Friday, September 23, 2022

Covid, eggs for supper, and a new word

 


Alter eggs elegante
(tastes better than it looks)

Three longtime friends and I have a custom of celebrating birthdays with a restaurant dinner—a custom we sorely missed during quarantine. The birthday girl gets to choose the restaurant, and we treat her to dinner and bring small gifts. Tonight we were to have belatedly celebrated one (only almost a month late—they have busier schedules than I do), but one of them came home from a trip with covid and is not quite over it. So we rescheduled—another whole month. At this rate the celebrant will be another year older before she gets that dinner.

The Burtons are at a birthday party at a distillery—Jordan was vague about the location, but I am anxious to hear details. At any rate, I was on my own for dinner. Frequently, when I’m alone I just scramble a couple of eggs. Tonight I went all out and fixed what I decided to call Alter Eggs Elegante. If you go to Carshon’s deli in Fort Worth for breakfast your choices will include eggs and salami or eggs and lox. When I took daughter-in-law Lisa once, she ordered eggs with salami, expecting sliced salami as a side, and was astounded when the salami was chopped and scrambled into the eggs. And that’s how their eggs with lox are served—sometimes with onion.

Several years ago I decided to fancy them up. I added chopped green onion and chopped tomatoes. Taking a cue from my mom, I added a dollop of cottage cheese, which gives the eggs a lot of body (it does leave a liquid residue which you just have to pour off). So that’s what I ate tonight, with a green salad and a blue cheese/buttermilk dressing. Good eating!

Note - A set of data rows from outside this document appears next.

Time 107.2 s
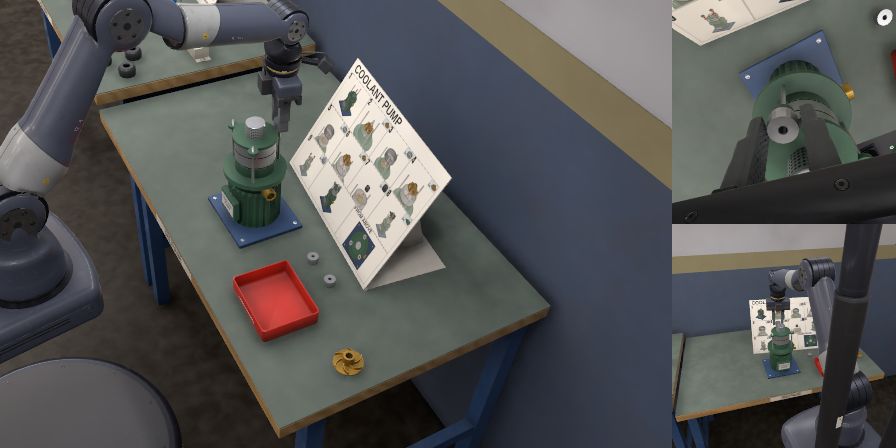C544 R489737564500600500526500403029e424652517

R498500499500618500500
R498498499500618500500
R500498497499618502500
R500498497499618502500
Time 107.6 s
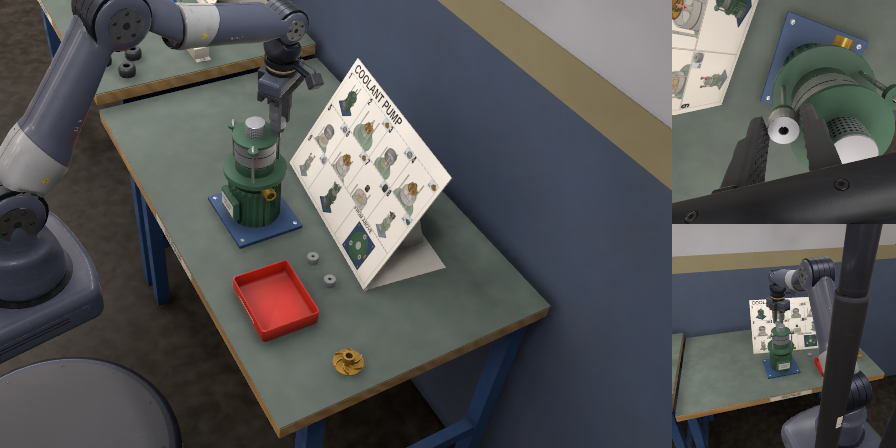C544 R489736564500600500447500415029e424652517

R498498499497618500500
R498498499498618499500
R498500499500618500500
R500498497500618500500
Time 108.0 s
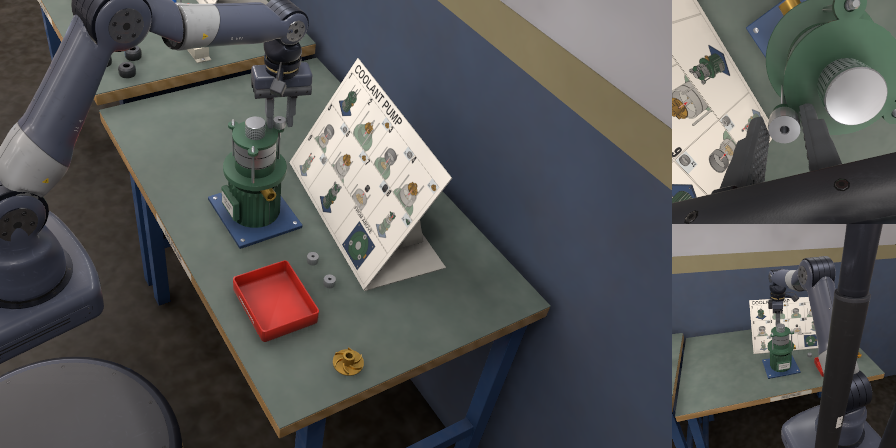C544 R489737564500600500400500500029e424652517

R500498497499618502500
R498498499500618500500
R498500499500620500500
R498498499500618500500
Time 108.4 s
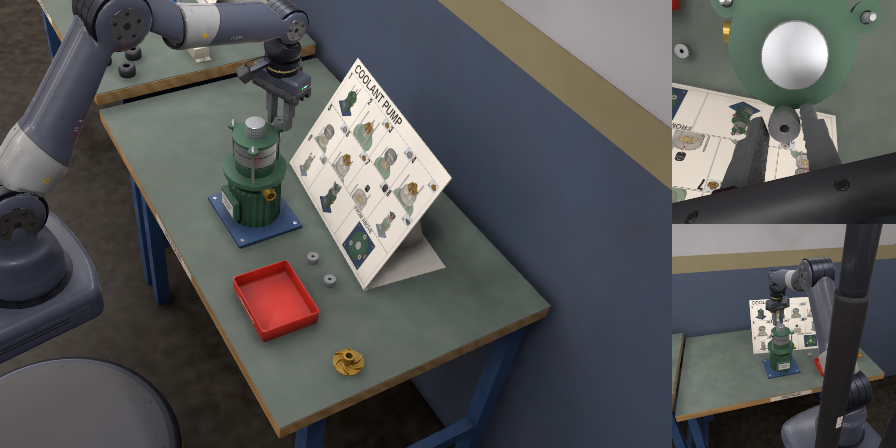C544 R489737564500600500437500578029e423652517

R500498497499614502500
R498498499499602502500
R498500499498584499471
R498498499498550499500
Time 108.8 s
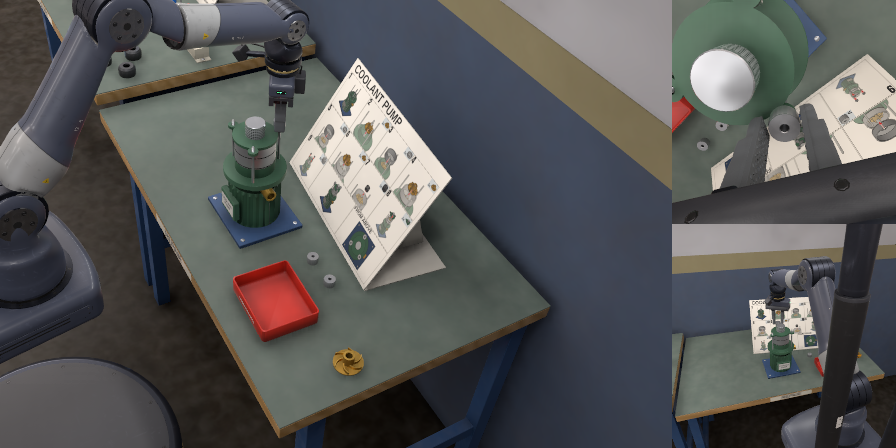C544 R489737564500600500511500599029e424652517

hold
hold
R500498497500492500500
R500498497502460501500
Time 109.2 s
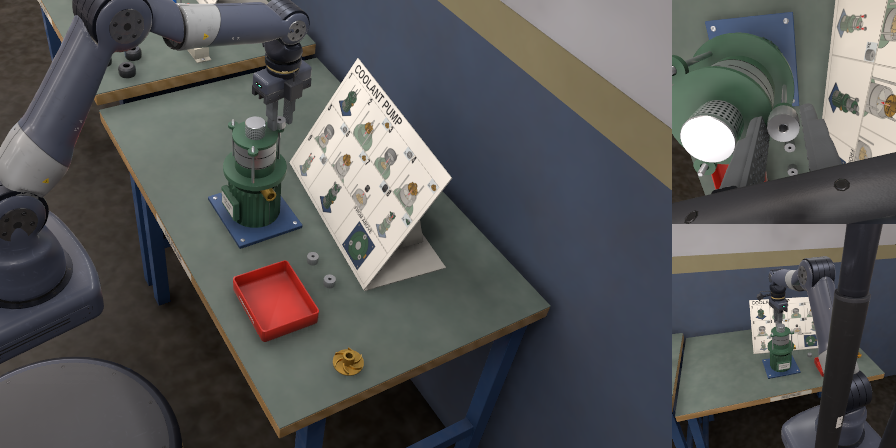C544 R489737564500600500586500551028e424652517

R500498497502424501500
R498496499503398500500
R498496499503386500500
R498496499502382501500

But my friend’s covid plus a visit with my doctor spurred me to investigate getting the new booster. My doctor told us this week that since we have had all Moderna vaccines, we should stick with that. His office only had Pfizer. As I explored today, I found lots of places with Pfizer, not many with the new Moderna booster. The best bet seemed to be a Walgreen’s not too far from the house. But when I tried to pull up the website, I got the dreaded access denied message. This continued all day.

So this evening, I called the pharmacist directly. He told me to call Walgreen’s 1-800 number which I did—and got an automated woman who insisted on scheduling me for a Pfizer shot. No! Tried the website and behold! It was back up. I have an appointment for Tuesday morning.

The run-around with Walgreen’s—honest, it probably ate an hour and a half of my day—reminded me that I want to caution friends against Cigna dental insurance. I paid for insurance for six months, and each month they returned my check to the bank. Each month I called and was given a variety of suggested fixes, including that I had the wrong code and, finally, ridiculously, that I hadn’t put P.O. before the word Box on the envelope. In desperation, week before last, I asked my bank to call. They got the same run-around (all this from representatives who did not seem to have English at their first language). It occurred to me to ask my dentist’s office to check my insurance since I had an appointment the next week. They reported my insurance had been cancelled. And a few days later I received a letter—late September remember—telling me my insurance was cancelled July 31 for non-payment. I am left wondering if they ever looked at the record of my phone calls. It seems inexcusable to me that I was left two months without insurance but ignorant of that fact.

My resolve: business with small agencies and mom-and-pop businesses as much as possible. It’s hard, though. There’s a small, privately owned pharmacy down the street from my house where I send prescriptions as much as possible. Today they told me it would be at least a month before they got boosters, and I gathered they couldn’t assure me it would be Moderna.

My new word for the day: stoush. It means to fight with someone. So I have had a stoush with corporate America.